Испуганно уставившись на сына, Кнут молчит. Этот, совсем ещё мальчишка, слишком умён, не исключено, что он попросту русский шпион, теперь ведь даже киты и дельфины всюду шпионят. Но даже если и шпион, с ним приятно общаться, словно тёплая ладонь гладит тебя по волосам, а ты сидишь и жмуришься на солнце.
– Не знаю, с чего ты это взял, – уклончиво произносит Кнут, – давай об этом не будем. Ты уедешь, он останется здесь, каждому своё. И если эта война когда-нибудь кончится, я приеду тебя навестить.

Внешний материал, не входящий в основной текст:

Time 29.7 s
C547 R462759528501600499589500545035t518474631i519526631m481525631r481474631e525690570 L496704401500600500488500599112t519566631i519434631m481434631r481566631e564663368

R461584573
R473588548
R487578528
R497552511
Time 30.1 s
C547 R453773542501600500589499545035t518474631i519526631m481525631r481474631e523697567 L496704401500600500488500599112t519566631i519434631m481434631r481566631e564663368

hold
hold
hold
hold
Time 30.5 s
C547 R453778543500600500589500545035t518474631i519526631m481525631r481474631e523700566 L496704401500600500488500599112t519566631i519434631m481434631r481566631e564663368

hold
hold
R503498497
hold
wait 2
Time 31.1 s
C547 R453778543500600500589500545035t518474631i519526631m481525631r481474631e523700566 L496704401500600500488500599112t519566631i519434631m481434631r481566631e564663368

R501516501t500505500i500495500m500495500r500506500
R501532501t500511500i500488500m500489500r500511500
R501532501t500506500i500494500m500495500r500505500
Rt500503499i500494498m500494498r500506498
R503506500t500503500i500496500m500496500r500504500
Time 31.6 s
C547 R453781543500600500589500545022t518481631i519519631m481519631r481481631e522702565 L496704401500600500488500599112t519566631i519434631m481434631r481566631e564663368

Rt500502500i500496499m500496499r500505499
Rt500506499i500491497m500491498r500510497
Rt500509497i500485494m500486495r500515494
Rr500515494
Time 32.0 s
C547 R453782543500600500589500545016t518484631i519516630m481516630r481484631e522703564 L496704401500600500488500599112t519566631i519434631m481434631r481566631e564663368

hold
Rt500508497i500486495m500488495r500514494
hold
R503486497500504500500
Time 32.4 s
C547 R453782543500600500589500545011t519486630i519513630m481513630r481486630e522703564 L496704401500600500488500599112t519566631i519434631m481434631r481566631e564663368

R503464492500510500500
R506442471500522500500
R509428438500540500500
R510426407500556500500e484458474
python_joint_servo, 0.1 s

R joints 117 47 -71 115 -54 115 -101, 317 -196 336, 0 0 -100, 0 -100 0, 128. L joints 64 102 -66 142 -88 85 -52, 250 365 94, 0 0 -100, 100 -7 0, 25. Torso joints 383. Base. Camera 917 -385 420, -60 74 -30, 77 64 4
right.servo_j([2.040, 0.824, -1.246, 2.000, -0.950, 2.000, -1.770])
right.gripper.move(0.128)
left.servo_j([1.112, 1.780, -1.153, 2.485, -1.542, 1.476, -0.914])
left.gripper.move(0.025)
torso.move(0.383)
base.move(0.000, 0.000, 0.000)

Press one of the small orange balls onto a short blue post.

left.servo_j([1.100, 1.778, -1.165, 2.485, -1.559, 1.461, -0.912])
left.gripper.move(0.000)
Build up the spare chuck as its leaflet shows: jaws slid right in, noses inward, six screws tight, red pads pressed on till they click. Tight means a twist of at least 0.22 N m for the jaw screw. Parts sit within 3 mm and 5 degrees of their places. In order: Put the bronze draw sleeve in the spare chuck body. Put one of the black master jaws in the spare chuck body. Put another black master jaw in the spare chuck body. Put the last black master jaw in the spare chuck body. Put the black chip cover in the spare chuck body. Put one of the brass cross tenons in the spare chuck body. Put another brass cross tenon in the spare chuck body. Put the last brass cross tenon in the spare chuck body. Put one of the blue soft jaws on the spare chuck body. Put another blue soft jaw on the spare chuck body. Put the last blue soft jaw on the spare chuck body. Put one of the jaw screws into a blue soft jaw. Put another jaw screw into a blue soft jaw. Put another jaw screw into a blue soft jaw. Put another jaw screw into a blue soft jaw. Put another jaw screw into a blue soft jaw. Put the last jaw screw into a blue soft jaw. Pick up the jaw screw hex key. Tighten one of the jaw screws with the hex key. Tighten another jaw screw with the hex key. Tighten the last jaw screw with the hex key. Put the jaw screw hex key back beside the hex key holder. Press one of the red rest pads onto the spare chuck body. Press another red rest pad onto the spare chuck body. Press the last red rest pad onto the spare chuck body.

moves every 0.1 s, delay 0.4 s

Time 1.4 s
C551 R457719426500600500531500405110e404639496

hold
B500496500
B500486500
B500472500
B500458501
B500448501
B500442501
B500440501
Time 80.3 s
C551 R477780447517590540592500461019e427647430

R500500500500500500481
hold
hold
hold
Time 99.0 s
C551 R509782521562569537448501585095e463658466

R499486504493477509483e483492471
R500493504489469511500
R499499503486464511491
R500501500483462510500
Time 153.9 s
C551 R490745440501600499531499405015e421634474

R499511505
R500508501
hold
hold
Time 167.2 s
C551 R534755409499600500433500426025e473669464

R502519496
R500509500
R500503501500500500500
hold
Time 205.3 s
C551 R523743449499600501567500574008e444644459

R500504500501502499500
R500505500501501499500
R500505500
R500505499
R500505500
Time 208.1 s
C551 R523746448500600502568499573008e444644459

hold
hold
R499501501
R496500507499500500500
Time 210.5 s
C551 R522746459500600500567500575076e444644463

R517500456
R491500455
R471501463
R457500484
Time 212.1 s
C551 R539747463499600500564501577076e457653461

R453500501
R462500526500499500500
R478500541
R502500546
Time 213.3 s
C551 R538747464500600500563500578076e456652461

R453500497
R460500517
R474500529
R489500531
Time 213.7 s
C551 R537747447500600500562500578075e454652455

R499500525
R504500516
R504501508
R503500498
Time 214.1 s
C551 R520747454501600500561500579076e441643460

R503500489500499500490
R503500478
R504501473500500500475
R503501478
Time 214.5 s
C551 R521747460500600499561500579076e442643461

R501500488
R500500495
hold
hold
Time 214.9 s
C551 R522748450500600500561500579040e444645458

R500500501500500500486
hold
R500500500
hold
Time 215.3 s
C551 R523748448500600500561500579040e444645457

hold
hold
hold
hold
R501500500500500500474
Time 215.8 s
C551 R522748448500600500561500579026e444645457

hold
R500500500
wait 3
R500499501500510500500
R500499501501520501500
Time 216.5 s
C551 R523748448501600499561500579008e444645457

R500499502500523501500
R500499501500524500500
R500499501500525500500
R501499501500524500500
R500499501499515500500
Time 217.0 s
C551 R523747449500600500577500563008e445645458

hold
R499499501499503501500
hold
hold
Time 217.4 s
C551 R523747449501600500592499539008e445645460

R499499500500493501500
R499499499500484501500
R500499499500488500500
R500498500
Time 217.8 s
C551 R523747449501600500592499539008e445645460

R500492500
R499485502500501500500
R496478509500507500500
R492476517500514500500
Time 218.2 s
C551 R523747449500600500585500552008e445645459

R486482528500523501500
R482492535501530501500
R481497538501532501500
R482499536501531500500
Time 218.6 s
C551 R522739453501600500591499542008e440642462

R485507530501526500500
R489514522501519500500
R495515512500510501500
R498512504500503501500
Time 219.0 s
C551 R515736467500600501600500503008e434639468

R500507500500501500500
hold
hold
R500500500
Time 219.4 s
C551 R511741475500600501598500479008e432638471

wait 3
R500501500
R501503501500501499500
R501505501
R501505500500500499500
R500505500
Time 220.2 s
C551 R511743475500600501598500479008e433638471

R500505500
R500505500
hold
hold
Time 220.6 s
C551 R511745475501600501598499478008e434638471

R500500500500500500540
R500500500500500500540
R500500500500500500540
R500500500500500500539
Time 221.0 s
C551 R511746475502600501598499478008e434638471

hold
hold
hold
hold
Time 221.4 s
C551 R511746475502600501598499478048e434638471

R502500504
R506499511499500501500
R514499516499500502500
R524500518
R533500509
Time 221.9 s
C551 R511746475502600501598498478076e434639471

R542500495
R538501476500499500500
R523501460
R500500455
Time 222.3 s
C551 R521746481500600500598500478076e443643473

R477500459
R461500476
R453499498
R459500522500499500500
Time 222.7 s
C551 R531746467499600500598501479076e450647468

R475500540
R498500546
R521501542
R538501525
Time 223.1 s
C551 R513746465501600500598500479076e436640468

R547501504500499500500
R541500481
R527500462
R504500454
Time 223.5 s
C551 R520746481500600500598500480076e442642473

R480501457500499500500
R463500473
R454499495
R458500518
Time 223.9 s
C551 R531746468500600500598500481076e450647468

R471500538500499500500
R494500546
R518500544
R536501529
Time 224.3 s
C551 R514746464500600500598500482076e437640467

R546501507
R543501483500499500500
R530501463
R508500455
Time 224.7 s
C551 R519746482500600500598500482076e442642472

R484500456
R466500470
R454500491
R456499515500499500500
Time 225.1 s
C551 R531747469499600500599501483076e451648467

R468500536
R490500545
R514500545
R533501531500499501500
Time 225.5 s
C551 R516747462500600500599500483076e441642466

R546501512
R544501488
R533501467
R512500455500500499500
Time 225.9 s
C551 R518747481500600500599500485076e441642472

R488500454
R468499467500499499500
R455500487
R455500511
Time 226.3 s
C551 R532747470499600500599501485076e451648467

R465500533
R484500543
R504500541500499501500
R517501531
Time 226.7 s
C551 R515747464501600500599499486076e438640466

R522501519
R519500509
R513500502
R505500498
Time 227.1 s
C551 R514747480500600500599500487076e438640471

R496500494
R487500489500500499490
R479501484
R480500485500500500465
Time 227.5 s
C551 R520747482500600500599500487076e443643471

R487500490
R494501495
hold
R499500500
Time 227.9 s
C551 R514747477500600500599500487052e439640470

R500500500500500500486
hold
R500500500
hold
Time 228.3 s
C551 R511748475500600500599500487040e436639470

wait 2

Кнут навещал Инну, пожалуй, слишком часто, не считаясь ни с утомительной дорогой, ни с любопытством её соседей. Он вряд ли помнит, что сказал ей перед её отъездом в Россию, он вовсе не считает, что попросту выгнал её вон, он её… устроил: квартира, деньги, вещи. И когда пришло время родить, он примчался прямо в роддом, и оттуда они уже втроём вернулись в скромно обставленную однокомнатную хрущёвку. Впрочем, он приезжал не к ней, но к своему первенцу, так незадачливо проклятого им ещё до рождения, приезжал дважды в год, пока не захлопнулась с обеих сторон граница. Но Киев остаётся открытым, и грязный денежный поток по-прежнему ломился в украинский банк. Счастье тоже бывает настойчивым.
17
Сев на ту самую скамейку, где когда-то прощалась с садом и домом его мать, Филя смотрит на бабочек, их так много этим летом. В июне доцветает сирень, распускаются первые розы, и всюду, где нет тени, белеют головки клевера, зазывая ос и пчёл. На одном лишь кусте жасмина теснится несколько десятков крапивниц, то и дело взлетающих и садящихся обратно, ничуть не потревоженных проносящимися мимо шершнями. Эти хищные осы, рвущие крепкими челюстями всякую мошкару, в считанные минуты расправляются с пчелиным ульем, и даже прячущимся под камнями маленьким пятнистым ящерицам грозит молниеносная расправа: одним своим жалом шершень пользуется несколько раз. Но бабочки… они словно играют со смертью, дразня яркими красками ненасытного хищника, спасаясь от него бегством, и ни одна из них не становится жертвой, почти уже ею став: оса улетает ни с чем. Эти тяжёлые, скоростные снаряды, порой зависающие в воздухе перед свирепой атакой, хватают налету добычу, рвут на куски, скармливают своим прожорливым личинкам. Но ни одна бабочка не оказалась ещё растерзанной в неприступной осиной крепости, с оторванными крыльями и откушенной головой. Вель сам её полёт – полная непредсказуемость для неё самой, неподвластный земным законам танец в солнечном свете. Лишь свет, в его непрестанном волнении, в его мерцающей игре, и может указать бабочке направление, придать её полёту скорость. Мощь света безгранична, и бабочка летит, танцуя, против свирепого северного ветра. И как бы ни пытался разогнавшийся на охоте шершень схватить налету сладкую добычу, ему это не удаётся никогда: он попросту проносится мимо, оставляя бабочку в её солнечной игре.